Historischer Radrundweg Lustenau

Gestartet hat die Gruppe von Radlern, der sich auch der neue Mobilitätsgemeinderat Mathias Blaser anschloss, direkt beim Rathaus. Die Teilnehmer erfuhren vom Archivar, dass das ursprüngliche Gebäude aus dem Jahr 1958 aufgrund seiner außergewöhnlichen architektonischen Qualitäten seit dem Jahr 2012 unter Denkmalschutz steht.
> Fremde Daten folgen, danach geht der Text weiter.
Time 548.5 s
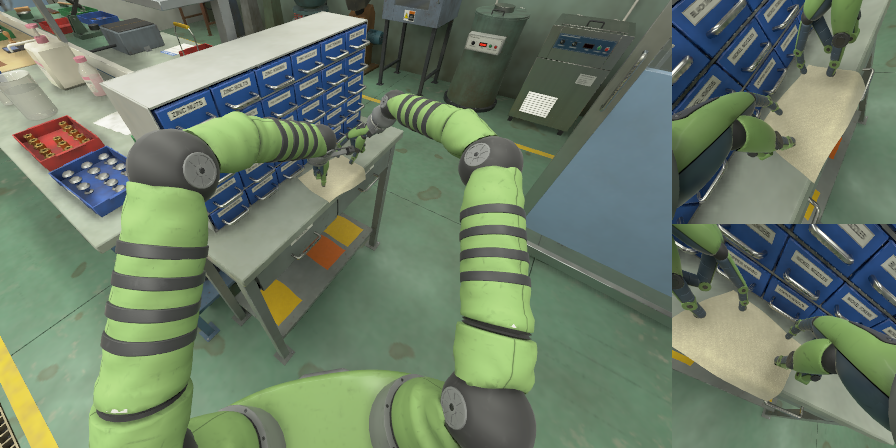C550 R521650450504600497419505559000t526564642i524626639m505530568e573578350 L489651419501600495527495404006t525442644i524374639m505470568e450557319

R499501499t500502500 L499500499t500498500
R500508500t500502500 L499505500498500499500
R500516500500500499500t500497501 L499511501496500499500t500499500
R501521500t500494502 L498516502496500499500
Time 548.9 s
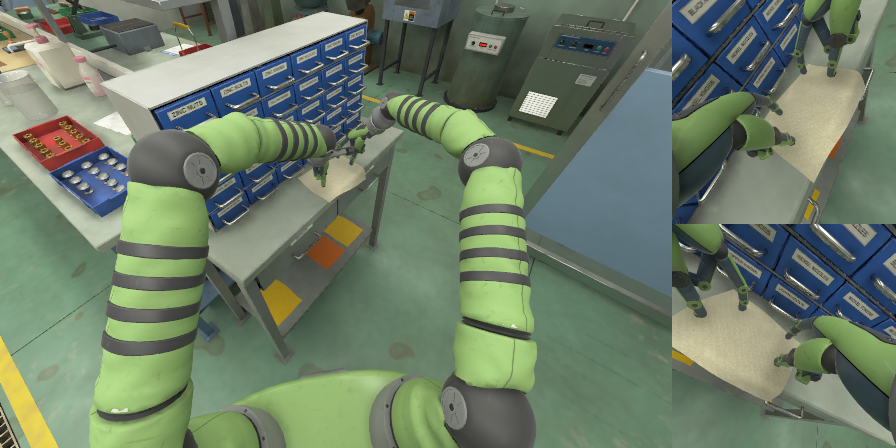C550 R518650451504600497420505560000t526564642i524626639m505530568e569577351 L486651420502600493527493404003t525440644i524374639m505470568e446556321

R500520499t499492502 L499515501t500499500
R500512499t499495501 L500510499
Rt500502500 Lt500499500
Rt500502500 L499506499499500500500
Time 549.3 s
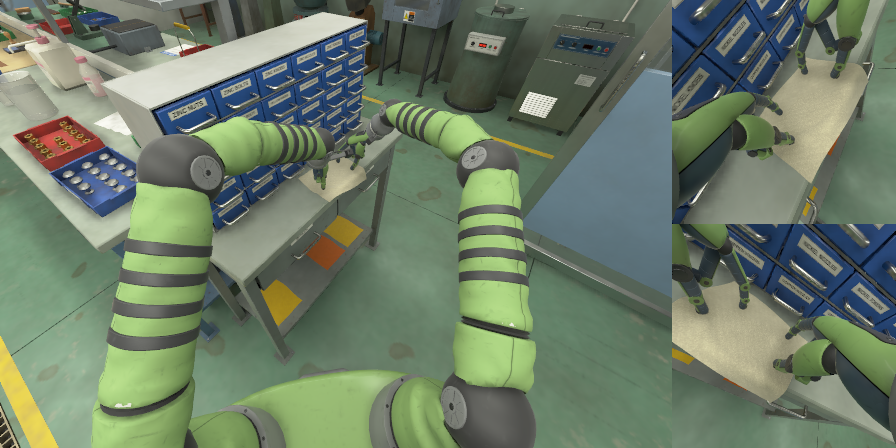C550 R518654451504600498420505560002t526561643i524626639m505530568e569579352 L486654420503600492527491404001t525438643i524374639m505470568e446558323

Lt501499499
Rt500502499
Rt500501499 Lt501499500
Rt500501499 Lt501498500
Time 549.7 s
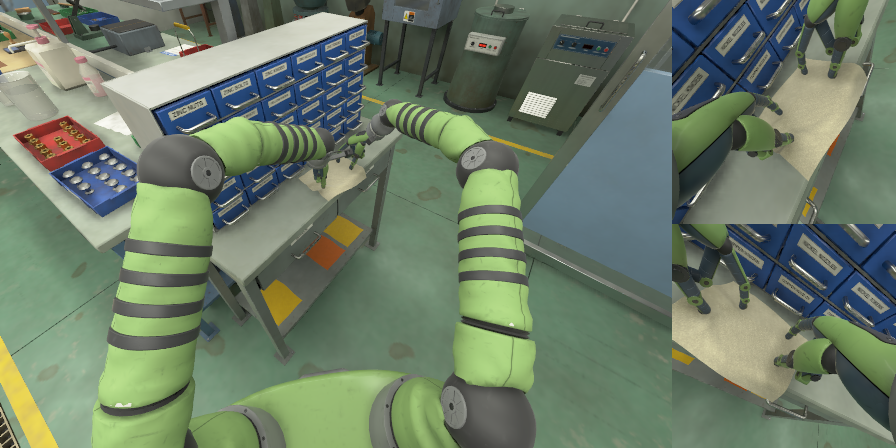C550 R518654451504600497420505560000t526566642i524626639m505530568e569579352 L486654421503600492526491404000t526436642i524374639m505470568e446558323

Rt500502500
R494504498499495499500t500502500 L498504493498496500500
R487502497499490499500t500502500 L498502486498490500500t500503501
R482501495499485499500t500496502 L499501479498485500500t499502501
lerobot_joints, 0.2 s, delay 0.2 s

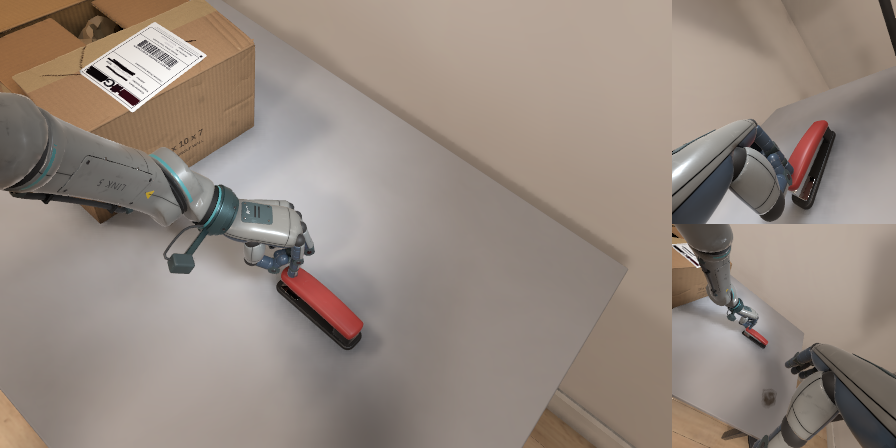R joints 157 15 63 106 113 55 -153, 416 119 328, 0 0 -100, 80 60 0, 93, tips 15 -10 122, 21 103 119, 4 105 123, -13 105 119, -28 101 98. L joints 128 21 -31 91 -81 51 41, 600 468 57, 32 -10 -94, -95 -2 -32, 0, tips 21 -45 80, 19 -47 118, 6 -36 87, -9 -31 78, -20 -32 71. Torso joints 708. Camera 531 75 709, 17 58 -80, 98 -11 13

Während der Weiterfahrt hörte man da und dort ein verwundertes: „Dô bin i noch niö gsin“. Nicht nur Heinzle, sondern gleich mehrere Teilnehmer wussten versteckte Pfade, die auf dem Weg zum Alten Schulhaus von 1820 im Rheindorf, zum ehemaligen Fabrikgelände „Hofer, Bösch und Cie.“ und zur Tramremise führten. Ein Detail, das nicht im Plan zum Radrundweg enthalten ist, erfuhren die Teilnehmer sozusagen exklusiv vor Ort: In der Nähe der früheren Tramremise wird ein komplett aus Sandstein errichtetes Wohnhaus als „Affenvilla“ bezeichnet. Die Erbauer hatten als Verzierung an der Fassade einen kleinen Affen angebracht.

Der „Historische Randrundweg“ verortet an dreizehn Standorten ganz unterschiedliche Aspekte der Geschichte Lustenaus. Mit 17 Schautafeln wird auf die Besonderheit von Bauten hingewiesen und auf bedeutende strukturelle Veränderungen aufmerksam gemacht. Ältere Bewohner können mitunter noch selbst Erlebtes Revue passieren lassen. Jüngere Lustenauer hören vielleicht zum ersten Mal von der Oberfahrbrücke und von den Studa, der früheren parkähnlichen Aulandschaft entlang des Rheins.

An einem der heißesten Sommertage dieses Jahres sehnten sich die Radler, nachdem sie die Widnauer Brücke von 1914 hinter sich gelassen hatten, nach dem vereinbarten Einkehrschwung beim Gasthaus Rohr. Allerdings nicht, ohne vorher über die Schicksale jener Menschen zu sprechen, die während der Zeit des Nationalsozialismus verfolgt wurden. Viele von ihnen suchten über oder durch das Rohr zwischen Österreich und der Schweiz, das einen großen Durchmesser aufweist, eine Fluchtmöglichkeit in die Schweiz. Die Gedenktafel am Grenzzaun wurde zum UNO-Jahr der Versöhnung 2009 angebracht.